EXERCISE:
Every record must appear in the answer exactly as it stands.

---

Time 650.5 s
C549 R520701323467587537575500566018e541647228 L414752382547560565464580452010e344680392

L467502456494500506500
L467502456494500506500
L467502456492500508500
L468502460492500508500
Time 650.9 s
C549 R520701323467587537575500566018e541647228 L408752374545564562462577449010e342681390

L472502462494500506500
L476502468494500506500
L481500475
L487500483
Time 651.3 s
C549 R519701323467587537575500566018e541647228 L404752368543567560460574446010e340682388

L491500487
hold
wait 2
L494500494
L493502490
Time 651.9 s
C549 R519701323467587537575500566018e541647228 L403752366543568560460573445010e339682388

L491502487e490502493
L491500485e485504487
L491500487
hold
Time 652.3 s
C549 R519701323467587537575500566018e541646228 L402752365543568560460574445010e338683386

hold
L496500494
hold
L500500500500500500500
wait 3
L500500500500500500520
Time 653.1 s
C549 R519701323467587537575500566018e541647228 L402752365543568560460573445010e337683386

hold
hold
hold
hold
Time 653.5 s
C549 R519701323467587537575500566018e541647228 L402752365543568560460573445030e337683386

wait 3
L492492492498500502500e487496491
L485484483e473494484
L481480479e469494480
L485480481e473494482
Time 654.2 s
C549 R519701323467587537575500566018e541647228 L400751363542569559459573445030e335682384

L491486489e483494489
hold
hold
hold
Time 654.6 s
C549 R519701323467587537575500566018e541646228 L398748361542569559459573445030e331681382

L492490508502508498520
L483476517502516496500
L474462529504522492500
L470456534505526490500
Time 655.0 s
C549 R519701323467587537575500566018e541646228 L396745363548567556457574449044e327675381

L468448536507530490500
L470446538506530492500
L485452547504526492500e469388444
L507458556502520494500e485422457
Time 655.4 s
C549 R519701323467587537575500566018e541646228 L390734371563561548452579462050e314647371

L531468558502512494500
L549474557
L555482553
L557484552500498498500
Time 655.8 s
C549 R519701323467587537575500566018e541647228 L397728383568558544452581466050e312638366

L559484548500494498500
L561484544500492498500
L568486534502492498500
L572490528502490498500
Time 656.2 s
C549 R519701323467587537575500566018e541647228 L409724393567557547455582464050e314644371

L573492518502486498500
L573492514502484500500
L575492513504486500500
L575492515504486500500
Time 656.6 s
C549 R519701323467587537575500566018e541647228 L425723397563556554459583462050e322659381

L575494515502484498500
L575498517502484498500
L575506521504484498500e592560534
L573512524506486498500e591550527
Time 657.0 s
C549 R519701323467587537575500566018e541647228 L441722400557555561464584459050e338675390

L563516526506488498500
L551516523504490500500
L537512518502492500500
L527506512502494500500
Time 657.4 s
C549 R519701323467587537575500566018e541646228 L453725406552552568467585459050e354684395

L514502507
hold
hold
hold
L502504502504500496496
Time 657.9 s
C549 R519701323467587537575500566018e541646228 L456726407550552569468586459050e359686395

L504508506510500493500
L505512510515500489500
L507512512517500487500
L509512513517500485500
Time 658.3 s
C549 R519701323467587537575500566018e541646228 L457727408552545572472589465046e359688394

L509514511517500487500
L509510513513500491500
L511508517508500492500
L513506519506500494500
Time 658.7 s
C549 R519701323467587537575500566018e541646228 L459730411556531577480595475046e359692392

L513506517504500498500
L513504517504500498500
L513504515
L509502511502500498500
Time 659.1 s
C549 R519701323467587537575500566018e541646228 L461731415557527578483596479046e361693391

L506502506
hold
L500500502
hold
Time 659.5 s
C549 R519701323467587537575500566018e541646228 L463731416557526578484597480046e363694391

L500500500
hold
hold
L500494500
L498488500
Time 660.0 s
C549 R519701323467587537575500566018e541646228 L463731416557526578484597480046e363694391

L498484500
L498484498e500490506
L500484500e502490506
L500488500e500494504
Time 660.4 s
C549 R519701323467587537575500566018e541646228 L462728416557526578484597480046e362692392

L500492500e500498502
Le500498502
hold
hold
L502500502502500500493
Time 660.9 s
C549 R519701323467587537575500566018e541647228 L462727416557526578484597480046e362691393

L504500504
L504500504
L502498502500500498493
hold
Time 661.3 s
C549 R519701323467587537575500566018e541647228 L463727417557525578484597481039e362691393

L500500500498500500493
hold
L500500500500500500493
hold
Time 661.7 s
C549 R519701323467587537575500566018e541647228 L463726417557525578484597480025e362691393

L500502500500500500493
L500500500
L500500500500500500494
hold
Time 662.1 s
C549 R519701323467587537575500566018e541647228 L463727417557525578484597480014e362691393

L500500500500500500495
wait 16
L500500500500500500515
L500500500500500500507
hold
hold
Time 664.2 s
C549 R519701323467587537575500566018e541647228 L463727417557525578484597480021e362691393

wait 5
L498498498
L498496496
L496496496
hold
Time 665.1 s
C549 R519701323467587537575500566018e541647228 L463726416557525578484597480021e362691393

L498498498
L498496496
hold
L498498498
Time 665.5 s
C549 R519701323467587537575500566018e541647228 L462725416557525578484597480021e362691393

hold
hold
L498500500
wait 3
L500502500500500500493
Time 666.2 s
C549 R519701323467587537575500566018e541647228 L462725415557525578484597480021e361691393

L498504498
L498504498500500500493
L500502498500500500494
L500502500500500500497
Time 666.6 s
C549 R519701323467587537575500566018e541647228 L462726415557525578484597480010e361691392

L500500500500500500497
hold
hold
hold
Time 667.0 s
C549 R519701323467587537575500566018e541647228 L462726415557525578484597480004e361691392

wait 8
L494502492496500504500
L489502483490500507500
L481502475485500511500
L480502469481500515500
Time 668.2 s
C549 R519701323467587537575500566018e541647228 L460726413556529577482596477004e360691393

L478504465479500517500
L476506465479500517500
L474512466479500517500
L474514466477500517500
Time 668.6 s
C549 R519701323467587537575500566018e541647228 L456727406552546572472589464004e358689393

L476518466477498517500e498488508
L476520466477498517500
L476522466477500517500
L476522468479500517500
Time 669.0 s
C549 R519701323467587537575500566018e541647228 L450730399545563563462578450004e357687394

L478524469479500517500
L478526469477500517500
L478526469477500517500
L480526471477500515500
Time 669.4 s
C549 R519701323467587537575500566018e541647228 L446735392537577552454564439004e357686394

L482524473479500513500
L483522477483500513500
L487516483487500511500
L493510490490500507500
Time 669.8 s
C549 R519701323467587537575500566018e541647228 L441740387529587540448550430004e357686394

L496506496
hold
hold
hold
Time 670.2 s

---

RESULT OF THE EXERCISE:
Time 650.5 s
C549 R520701323467587537575500566018e541647228 L414752382547560565464580452010e344680392

L467502456494500506500
L467502456494500506500
L467502456492500508500
L468502460492500508500
Time 650.9 s
C549 R520701323467587537575500566018e541647228 L408752374545564562462577449010e342681390

L472502462494500506500
L476502468494500506500
L481500475
L487500483
Time 651.3 s
C549 R519701323467587537575500566018e541647228 L404752368543567560460574446010e340682388

L491500487
hold
wait 2
L494500494
L493502490
Time 651.9 s
C549 R519701323467587537575500566018e541647228 L403752366543568560460573445010e339682388

L491502487e490502493
L491500485e485504487
L491500487
hold
Time 652.3 s
C549 R519701323467587537575500566018e541646228 L402752365543568560460574445010e338683386

hold
L496500494
hold
L500500500500500500500
wait 3
L500500500500500500520
Time 653.1 s
C549 R519701323467587537575500566018e541647228 L402752365543568560460573445010e337683386

hold
hold
hold
hold
Time 653.5 s
C549 R519701323467587537575500566018e541647228 L402752365543568560460573445030e337683386

wait 3
L492492492498500502500e487496491
L485484483e473494484
L481480479e469494480
L485480481e473494482
Time 654.2 s
C549 R519701323467587537575500566018e541647228 L400751363542569559459573445030e335682384

L491486489e483494489
hold
hold
hold
Time 654.6 s
C549 R519701323467587537575500566018e541646228 L398748361542569559459573445030e331681382

L492490508502508498520
L483476517502516496500
L474462529504522492500
L470456534505526490500
Time 655.0 s
C549 R519701323467587537575500566018e541646228 L396745363548567556457574449044e327675381

L468448536507530490500
L470446538506530492500
L485452547504526492500e469388444
L507458556502520494500e485422457
Time 655.4 s
C549 R519701323467587537575500566018e541646228 L390734371563561548452579462050e314647371

L531468558502512494500
L549474557
L555482553
L557484552500498498500
Time 655.8 s
C549 R519701323467587537575500566018e541647228 L397728383568558544452581466050e312638366

L559484548500494498500
L561484544500492498500
L568486534502492498500
L572490528502490498500
Time 656.2 s
C549 R519701323467587537575500566018e541647228 L409724393567557547455582464050e314644371

L573492518502486498500
L573492514502484500500
L575492513504486500500
L575492515504486500500
Time 656.6 s
C549 R519701323467587537575500566018e541647228 L425723397563556554459583462050e322659381

L575494515502484498500
L575498517502484498500
L575506521504484498500e592560534
L573512524506486498500e591550527
Time 657.0 s
C549 R519701323467587537575500566018e541647228 L441722400557555561464584459050e338675390

L563516526506488498500
L551516523504490500500
L537512518502492500500
L527506512502494500500
Time 657.4 s
C549 R519701323467587537575500566018e541646228 L453725406552552568467585459050e354684395

L514502507
hold
hold
hold
L502504502504500496496
Time 657.9 s
C549 R519701323467587537575500566018e541646228 L456726407550552569468586459050e359686395

L504508506510500493500
L505512510515500489500
L507512512517500487500
L509512513517500485500
Time 658.3 s
C549 R519701323467587537575500566018e541646228 L457727408552545572472589465046e359688394

L509514511517500487500
L509510513513500491500
L511508517508500492500
L513506519506500494500
Time 658.7 s
C549 R519701323467587537575500566018e541646228 L459730411556531577480595475046e359692392

L513506517504500498500
L513504517504500498500
L513504515
L509502511502500498500
Time 659.1 s
C549 R519701323467587537575500566018e541646228 L461731415557527578483596479046e361693391

L506502506
hold
L500500502
hold
Time 659.5 s
C549 R519701323467587537575500566018e541646228 L463731416557526578484597480046e363694391

L500500500
hold
hold
L500494500
L498488500
Time 660.0 s
C549 R519701323467587537575500566018e541646228 L463731416557526578484597480046e363694391

L498484500
L498484498e500490506
L500484500e502490506
L500488500e500494504
Time 660.4 s
C549 R519701323467587537575500566018e541646228 L462728416557526578484597480046e362692392

L500492500e500498502
Le500498502
hold
hold
L502500502502500500493
Time 660.9 s
C549 R519701323467587537575500566018e541647228 L462727416557526578484597480046e362691393

L504500504
L504500504
L502498502500500498493
hold
Time 661.3 s
C549 R519701323467587537575500566018e541647228 L463727417557525578484597481039e362691393

L500500500498500500493
hold
L500500500500500500493
hold
Time 661.7 s
C549 R519701323467587537575500566018e541647228 L463726417557525578484597480025e362691393

L500502500500500500493
L500500500
L500500500500500500494
hold
Time 662.1 s
C549 R519701323467587537575500566018e541647228 L463727417557525578484597480014e362691393

L500500500500500500495
wait 16
L500500500500500500515
L500500500500500500507
hold
hold
Time 664.2 s
C549 R519701323467587537575500566018e541647228 L463727417557525578484597480021e362691393

wait 5
L498498498
L498496496
L496496496
hold
Time 665.1 s
C549 R519701323467587537575500566018e541647228 L463726416557525578484597480021e362691393

L498498498
L498496496
hold
L498498498
Time 665.5 s
C549 R519701323467587537575500566018e541647228 L462725416557525578484597480021e362691393

hold
hold
L498500500
wait 3
L500502500500500500493
Time 666.2 s
C549 R519701323467587537575500566018e541647228 L462725415557525578484597480021e361691393

L498504498
L498504498500500500493
L500502498500500500494
L500502500500500500497
Time 666.6 s
C549 R519701323467587537575500566018e541647228 L462726415557525578484597480010e361691392

L500500500500500500497
hold
hold
hold
Time 667.0 s
C549 R519701323467587537575500566018e541647228 L462726415557525578484597480004e361691392

wait 8
L494502492496500504500
L489502483490500507500
L481502475485500511500
L480502469481500515500
Time 668.2 s
C549 R519701323467587537575500566018e541647228 L460726413556529577482596477004e360691393

L478504465479500517500
L476506465479500517500
L474512466479500517500
L474514466477500517500
Time 668.6 s
C549 R519701323467587537575500566018e541647228 L456727406552546572472589464004e358689393

L476518466477498517500e498488508
L476520466477498517500
L476522466477500517500
L476522468479500517500
Time 669.0 s
C549 R519701323467587537575500566018e541647228 L450730399545563563462578450004e357687394

L478524469479500517500
L478526469477500517500
L478526469477500517500
L480526471477500515500
Time 669.4 s
C549 R519701323467587537575500566018e541647228 L446735392537577552454564439004e357686394

L482524473479500513500
L483522477483500513500
L487516483487500511500
L493510490490500507500
Time 669.8 s
C549 R519701323467587537575500566018e541647228 L441740387529587540448550430004e357686394

L496506496
hold
hold
hold
Time 670.2 s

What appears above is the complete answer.